5.1. Final warning letter - you will commence action if you do not hear within 7 days - this helps establish that the debtor accepts the debt.

5.2. Obtain a County Court Summons form from your local court; issue a copy of it with all details correctly filled in. (We are amazed at how many people go to the bother of issuing half filled out forms!)

5.3. Tell the debtor you will issue the summons in 5 working days unless they pay. If this fails:

5.4. Issue the summons to the court. After judgment is granted call the debtor for the money. If this fails:

5.5. Proceed with a warrant of execution - basically an instruction to the court to collect the money (they send a bailiff to do this). If this fails:

5.6. Consider a winding up petition if the debtor is a company or a bankruptcy petition if the debtor is a sole trader or individual.

5.7. Up to the last step above this is a relatively inexpensive way of debt collecting

6.Build a collection system, use "Sage" or other accounts package or use a manual system with trigger dates for every invoice.

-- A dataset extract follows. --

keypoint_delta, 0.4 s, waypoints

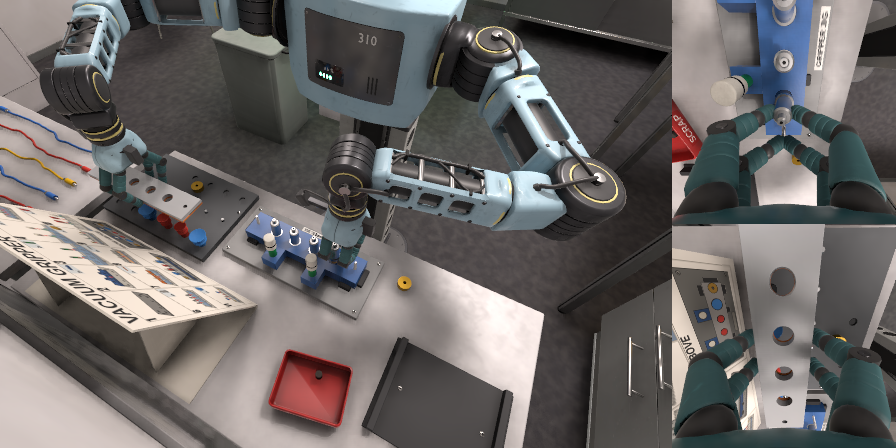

7.Charge interest – its your money.

8.Go to the customer's premises and demand to meet the owner, MD or finance director. Say you will not leave until the company gives you a cheque, even if its post dated.

Remember a good customer who does not pay is not a good customer long term!

Tuesday, 8 April 2014

Paul Simon administration: 17 stores to close

The home furnishings retailer which went into administration last week will have to close 17 stores, say administrators from Deloitte.

The company which specialises in carpets, curtains and furniture and has 51 stores, mainly in the South and South East, called in administrators last week after the impact of the recent floods led to decline in sales and cashflow problems. Together with this and already difficult economic conditions, the retailer felt administration was the best way to safe-guard the business while restructuring plans were prepared.

Lee Manning and Nick Edwards were appointed joint administrators on the 2nd April and have since come to the decision to close 17 loss-making stores in the next three weeks to encourage a sale for all or parts of the business as a going concern.

The following stores will be closing:
  • Aylesbury
  • Banbury
  • Bedford
  • Bournemouth
  • Daventry
  • Dunstable
  • Gillingham
  • Great Yarmouth
  • Luton
  • Margate
  • Portsmouth
  • Reading
  • Sittingbourne,
  • Strood
  • Wimbledon
  • Worcester
  • Worthing
If you are an employee of the retailer and you're concerned about the future, please have a look at our video on employee rights in insolvency. Contact Deloitte who are handling the administration if you have any specific questions

Monday, 7 April 2014

Employment Allowance is open for business

From yesterday (6th April 2014), around 1.25 million businesses and charities will now be able to benefit from Employment Allowance. Employers can reduce National Insurance contributions (NIC) by up to £2000, paying less or in deed nothing to HMRC for their employees.

If you pay less that £2000 every year in NIC, you will no longer need to pay anything.  It’s estimated around 450,000 businesses can now stop making payments.

Any businesses, charities and amateur sports clubs that pay class 1 National Insurance contributions are eligible – use the government’s handy calculator to check how the allowance affects your business. Note that public authorities cannot claim. Furthermore, if you are in a group of companies, only one company is entitled to the allowance.

You can use your current payroll software to claim.

This is great news for small businesses and is a welcoming approach from the government to help alleviate financial struggle.